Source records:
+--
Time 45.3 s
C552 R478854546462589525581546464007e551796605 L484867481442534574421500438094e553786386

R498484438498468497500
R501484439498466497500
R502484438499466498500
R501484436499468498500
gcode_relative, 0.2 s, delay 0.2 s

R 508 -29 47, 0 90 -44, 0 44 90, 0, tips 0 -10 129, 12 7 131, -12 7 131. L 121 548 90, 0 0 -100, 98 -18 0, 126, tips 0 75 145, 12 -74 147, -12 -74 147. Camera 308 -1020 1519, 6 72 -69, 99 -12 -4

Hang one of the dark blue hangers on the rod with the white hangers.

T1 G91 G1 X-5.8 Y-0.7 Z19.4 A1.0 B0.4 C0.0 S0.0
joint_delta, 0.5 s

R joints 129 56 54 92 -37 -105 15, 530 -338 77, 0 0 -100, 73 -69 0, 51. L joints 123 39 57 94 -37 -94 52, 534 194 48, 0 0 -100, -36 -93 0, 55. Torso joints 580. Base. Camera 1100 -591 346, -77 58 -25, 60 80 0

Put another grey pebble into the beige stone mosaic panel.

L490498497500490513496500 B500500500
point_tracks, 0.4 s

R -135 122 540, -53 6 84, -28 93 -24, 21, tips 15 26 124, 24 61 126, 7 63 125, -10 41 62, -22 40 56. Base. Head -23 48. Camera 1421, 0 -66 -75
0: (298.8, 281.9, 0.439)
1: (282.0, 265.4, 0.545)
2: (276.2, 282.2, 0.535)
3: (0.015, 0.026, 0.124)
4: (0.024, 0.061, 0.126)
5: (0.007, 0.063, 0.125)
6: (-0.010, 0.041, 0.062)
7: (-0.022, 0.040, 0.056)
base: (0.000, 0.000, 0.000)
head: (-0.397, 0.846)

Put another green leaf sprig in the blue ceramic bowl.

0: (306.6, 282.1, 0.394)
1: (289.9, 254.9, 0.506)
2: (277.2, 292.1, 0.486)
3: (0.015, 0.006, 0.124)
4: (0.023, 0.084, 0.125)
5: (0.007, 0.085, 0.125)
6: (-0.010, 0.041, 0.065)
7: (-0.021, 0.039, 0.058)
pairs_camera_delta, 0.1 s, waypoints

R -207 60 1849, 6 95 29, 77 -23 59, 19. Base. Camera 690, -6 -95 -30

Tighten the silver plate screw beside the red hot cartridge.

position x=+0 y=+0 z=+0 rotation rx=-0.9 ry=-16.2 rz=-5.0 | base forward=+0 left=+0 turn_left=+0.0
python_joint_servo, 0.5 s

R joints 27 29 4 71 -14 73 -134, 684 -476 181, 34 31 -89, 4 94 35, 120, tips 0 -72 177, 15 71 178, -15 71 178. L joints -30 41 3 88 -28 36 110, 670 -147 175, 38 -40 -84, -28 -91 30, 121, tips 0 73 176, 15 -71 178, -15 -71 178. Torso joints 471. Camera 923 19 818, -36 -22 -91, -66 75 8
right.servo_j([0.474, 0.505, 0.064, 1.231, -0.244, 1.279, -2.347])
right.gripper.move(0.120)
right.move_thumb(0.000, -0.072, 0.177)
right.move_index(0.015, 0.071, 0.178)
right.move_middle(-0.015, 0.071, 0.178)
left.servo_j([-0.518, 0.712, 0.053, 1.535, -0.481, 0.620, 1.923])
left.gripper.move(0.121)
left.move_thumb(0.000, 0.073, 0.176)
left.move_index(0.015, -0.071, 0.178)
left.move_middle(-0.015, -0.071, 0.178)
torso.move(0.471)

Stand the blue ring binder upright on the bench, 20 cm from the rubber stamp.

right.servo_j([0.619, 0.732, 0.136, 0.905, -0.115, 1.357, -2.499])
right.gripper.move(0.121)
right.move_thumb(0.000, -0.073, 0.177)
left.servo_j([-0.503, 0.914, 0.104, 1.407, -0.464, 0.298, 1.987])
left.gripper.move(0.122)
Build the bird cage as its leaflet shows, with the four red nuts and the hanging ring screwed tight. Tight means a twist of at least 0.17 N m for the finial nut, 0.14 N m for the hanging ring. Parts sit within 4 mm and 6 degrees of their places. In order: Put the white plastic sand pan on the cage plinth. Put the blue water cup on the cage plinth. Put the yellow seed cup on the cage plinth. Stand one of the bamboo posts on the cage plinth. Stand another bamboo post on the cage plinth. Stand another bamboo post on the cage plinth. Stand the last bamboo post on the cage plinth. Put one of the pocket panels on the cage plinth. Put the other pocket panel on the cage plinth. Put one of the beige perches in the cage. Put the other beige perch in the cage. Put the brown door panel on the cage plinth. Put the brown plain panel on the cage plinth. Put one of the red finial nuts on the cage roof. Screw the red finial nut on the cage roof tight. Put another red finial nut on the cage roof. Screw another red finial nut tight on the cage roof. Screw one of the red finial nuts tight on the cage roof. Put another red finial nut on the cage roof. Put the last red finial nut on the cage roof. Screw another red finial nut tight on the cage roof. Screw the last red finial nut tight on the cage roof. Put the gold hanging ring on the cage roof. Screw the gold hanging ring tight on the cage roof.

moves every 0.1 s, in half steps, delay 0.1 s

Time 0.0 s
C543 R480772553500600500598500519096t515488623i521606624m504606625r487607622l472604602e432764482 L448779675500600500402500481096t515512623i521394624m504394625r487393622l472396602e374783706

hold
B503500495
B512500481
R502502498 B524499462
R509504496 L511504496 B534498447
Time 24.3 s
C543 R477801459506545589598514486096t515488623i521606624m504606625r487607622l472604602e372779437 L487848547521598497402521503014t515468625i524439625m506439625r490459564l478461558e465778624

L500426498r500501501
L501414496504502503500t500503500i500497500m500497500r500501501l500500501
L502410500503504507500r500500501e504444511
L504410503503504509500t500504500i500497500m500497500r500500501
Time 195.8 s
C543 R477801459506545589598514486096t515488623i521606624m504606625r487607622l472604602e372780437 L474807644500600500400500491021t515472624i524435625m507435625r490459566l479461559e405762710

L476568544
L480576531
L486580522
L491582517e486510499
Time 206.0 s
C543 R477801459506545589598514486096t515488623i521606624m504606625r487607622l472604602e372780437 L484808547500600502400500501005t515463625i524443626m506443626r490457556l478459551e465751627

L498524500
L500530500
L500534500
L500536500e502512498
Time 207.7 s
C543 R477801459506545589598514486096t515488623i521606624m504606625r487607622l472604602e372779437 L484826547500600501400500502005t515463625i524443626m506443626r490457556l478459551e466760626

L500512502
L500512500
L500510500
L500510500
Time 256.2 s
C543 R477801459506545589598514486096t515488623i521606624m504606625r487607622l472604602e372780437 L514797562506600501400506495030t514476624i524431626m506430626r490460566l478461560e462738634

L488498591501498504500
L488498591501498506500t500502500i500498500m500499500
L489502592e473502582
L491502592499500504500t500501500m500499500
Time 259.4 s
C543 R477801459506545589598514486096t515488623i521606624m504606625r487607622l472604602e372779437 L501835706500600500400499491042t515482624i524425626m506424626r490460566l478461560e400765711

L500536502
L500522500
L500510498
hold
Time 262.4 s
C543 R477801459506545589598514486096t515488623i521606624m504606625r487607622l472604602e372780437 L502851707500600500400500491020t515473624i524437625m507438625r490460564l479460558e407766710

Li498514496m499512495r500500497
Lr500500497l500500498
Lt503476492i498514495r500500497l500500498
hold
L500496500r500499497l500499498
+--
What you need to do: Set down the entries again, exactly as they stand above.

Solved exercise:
Time 45.3 s
C552 R478854546462589525581546464007e551796605 L484867481442534574421500438094e553786386

R498484438498468497500
R501484439498466497500
R502484438499466498500
R501484436499468498500
gcode_relative, 0.2 s, delay 0.2 s

R 508 -29 47, 0 90 -44, 0 44 90, 0, tips 0 -10 129, 12 7 131, -12 7 131. L 121 548 90, 0 0 -100, 98 -18 0, 126, tips 0 75 145, 12 -74 147, -12 -74 147. Camera 308 -1020 1519, 6 72 -69, 99 -12 -4

Hang one of the dark blue hangers on the rod with the white hangers.

T1 G91 G1 X-5.8 Y-0.7 Z19.4 A1.0 B0.4 C0.0 S0.0
joint_delta, 0.5 s

R joints 129 56 54 92 -37 -105 15, 530 -338 77, 0 0 -100, 73 -69 0, 51. L joints 123 39 57 94 -37 -94 52, 534 194 48, 0 0 -100, -36 -93 0, 55. Torso joints 580. Base. Camera 1100 -591 346, -77 58 -25, 60 80 0

Put another grey pebble into the beige stone mosaic panel.

L490498497500490513496500 B500500500
point_tracks, 0.4 s

R -135 122 540, -53 6 84, -28 93 -24, 21, tips 15 26 124, 24 61 126, 7 63 125, -10 41 62, -22 40 56. Base. Head -23 48. Camera 1421, 0 -66 -75
0: (298.8, 281.9, 0.439)
1: (282.0, 265.4, 0.545)
2: (276.2, 282.2, 0.535)
3: (0.015, 0.026, 0.124)
4: (0.024, 0.061, 0.126)
5: (0.007, 0.063, 0.125)
6: (-0.010, 0.041, 0.062)
7: (-0.022, 0.040, 0.056)
base: (0.000, 0.000, 0.000)
head: (-0.397, 0.846)

Put another green leaf sprig in the blue ceramic bowl.

0: (306.6, 282.1, 0.394)
1: (289.9, 254.9, 0.506)
2: (277.2, 292.1, 0.486)
3: (0.015, 0.006, 0.124)
4: (0.023, 0.084, 0.125)
5: (0.007, 0.085, 0.125)
6: (-0.010, 0.041, 0.065)
7: (-0.021, 0.039, 0.058)
pairs_camera_delta, 0.1 s, waypoints

R -207 60 1849, 6 95 29, 77 -23 59, 19. Base. Camera 690, -6 -95 -30

Tighten the silver plate screw beside the red hot cartridge.

position x=+0 y=+0 z=+0 rotation rx=-0.9 ry=-16.2 rz=-5.0 | base forward=+0 left=+0 turn_left=+0.0
python_joint_servo, 0.5 s

R joints 27 29 4 71 -14 73 -134, 684 -476 181, 34 31 -89, 4 94 35, 120, tips 0 -72 177, 15 71 178, -15 71 178. L joints -30 41 3 88 -28 36 110, 670 -147 175, 38 -40 -84, -28 -91 30, 121, tips 0 73 176, 15 -71 178, -15 -71 178. Torso joints 471. Camera 923 19 818, -36 -22 -91, -66 75 8
right.servo_j([0.474, 0.505, 0.064, 1.231, -0.244, 1.279, -2.347])
right.gripper.move(0.120)
right.move_thumb(0.000, -0.072, 0.177)
right.move_index(0.015, 0.071, 0.178)
right.move_middle(-0.015, 0.071, 0.178)
left.servo_j([-0.518, 0.712, 0.053, 1.535, -0.481, 0.620, 1.923])
left.gripper.move(0.121)
left.move_thumb(0.000, 0.073, 0.176)
left.move_index(0.015, -0.071, 0.178)
left.move_middle(-0.015, -0.071, 0.178)
torso.move(0.471)

Stand the blue ring binder upright on the bench, 20 cm from the rubber stamp.

right.servo_j([0.619, 0.732, 0.136, 0.905, -0.115, 1.357, -2.499])
right.gripper.move(0.121)
right.move_thumb(0.000, -0.073, 0.177)
left.servo_j([-0.503, 0.914, 0.104, 1.407, -0.464, 0.298, 1.987])
left.gripper.move(0.122)
Build the bird cage as its leaflet shows, with the four red nuts and the hanging ring screwed tight. Tight means a twist of at least 0.17 N m for the finial nut, 0.14 N m for the hanging ring. Parts sit within 4 mm and 6 degrees of their places. In order: Put the white plastic sand pan on the cage plinth. Put the blue water cup on the cage plinth. Put the yellow seed cup on the cage plinth. Stand one of the bamboo posts on the cage plinth. Stand another bamboo post on the cage plinth. Stand another bamboo post on the cage plinth. Stand the last bamboo post on the cage plinth. Put one of the pocket panels on the cage plinth. Put the other pocket panel on the cage plinth. Put one of the beige perches in the cage. Put the other beige perch in the cage. Put the brown door panel on the cage plinth. Put the brown plain panel on the cage plinth. Put one of the red finial nuts on the cage roof. Screw the red finial nut on the cage roof tight. Put another red finial nut on the cage roof. Screw another red finial nut tight on the cage roof. Screw one of the red finial nuts tight on the cage roof. Put another red finial nut on the cage roof. Put the last red finial nut on the cage roof. Screw another red finial nut tight on the cage roof. Screw the last red finial nut tight on the cage roof. Put the gold hanging ring on the cage roof. Screw the gold hanging ring tight on the cage roof.

moves every 0.1 s, in half steps, delay 0.1 s

Time 0.0 s
C543 R480772553500600500598500519096t515488623i521606624m504606625r487607622l472604602e432764482 L448779675500600500402500481096t515512623i521394624m504394625r487393622l472396602e374783706

hold
B503500495
B512500481
R502502498 B524499462
R509504496 L511504496 B534498447
Time 24.3 s
C543 R477801459506545589598514486096t515488623i521606624m504606625r487607622l472604602e372779437 L487848547521598497402521503014t515468625i524439625m506439625r490459564l478461558e465778624

L500426498r500501501
L501414496504502503500t500503500i500497500m500497500r500501501l500500501
L502410500503504507500r500500501e504444511
L504410503503504509500t500504500i500497500m500497500r500500501
Time 195.8 s
C543 R477801459506545589598514486096t515488623i521606624m504606625r487607622l472604602e372780437 L474807644500600500400500491021t515472624i524435625m507435625r490459566l479461559e405762710

L476568544
L480576531
L486580522
L491582517e486510499
Time 206.0 s
C543 R477801459506545589598514486096t515488623i521606624m504606625r487607622l472604602e372780437 L484808547500600502400500501005t515463625i524443626m506443626r490457556l478459551e465751627

L498524500
L500530500
L500534500
L500536500e502512498
Time 207.7 s
C543 R477801459506545589598514486096t515488623i521606624m504606625r487607622l472604602e372779437 L484826547500600501400500502005t515463625i524443626m506443626r490457556l478459551e466760626

L500512502
L500512500
L500510500
L500510500
Time 256.2 s
C543 R477801459506545589598514486096t515488623i521606624m504606625r487607622l472604602e372780437 L514797562506600501400506495030t514476624i524431626m506430626r490460566l478461560e462738634

L488498591501498504500
L488498591501498506500t500502500i500498500m500499500
L489502592e473502582
L491502592499500504500t500501500m500499500
Time 259.4 s
C543 R477801459506545589598514486096t515488623i521606624m504606625r487607622l472604602e372779437 L501835706500600500400499491042t515482624i524425626m506424626r490460566l478461560e400765711

L500536502
L500522500
L500510498
hold
Time 262.4 s
C543 R477801459506545589598514486096t515488623i521606624m504606625r487607622l472604602e372780437 L502851707500600500400500491020t515473624i524437625m507438625r490460564l479460558e407766710

Li498514496m499512495r500500497
Lr500500497l500500498
Lt503476492i498514495r500500497l500500498
hold
L500496500r500499497l500499498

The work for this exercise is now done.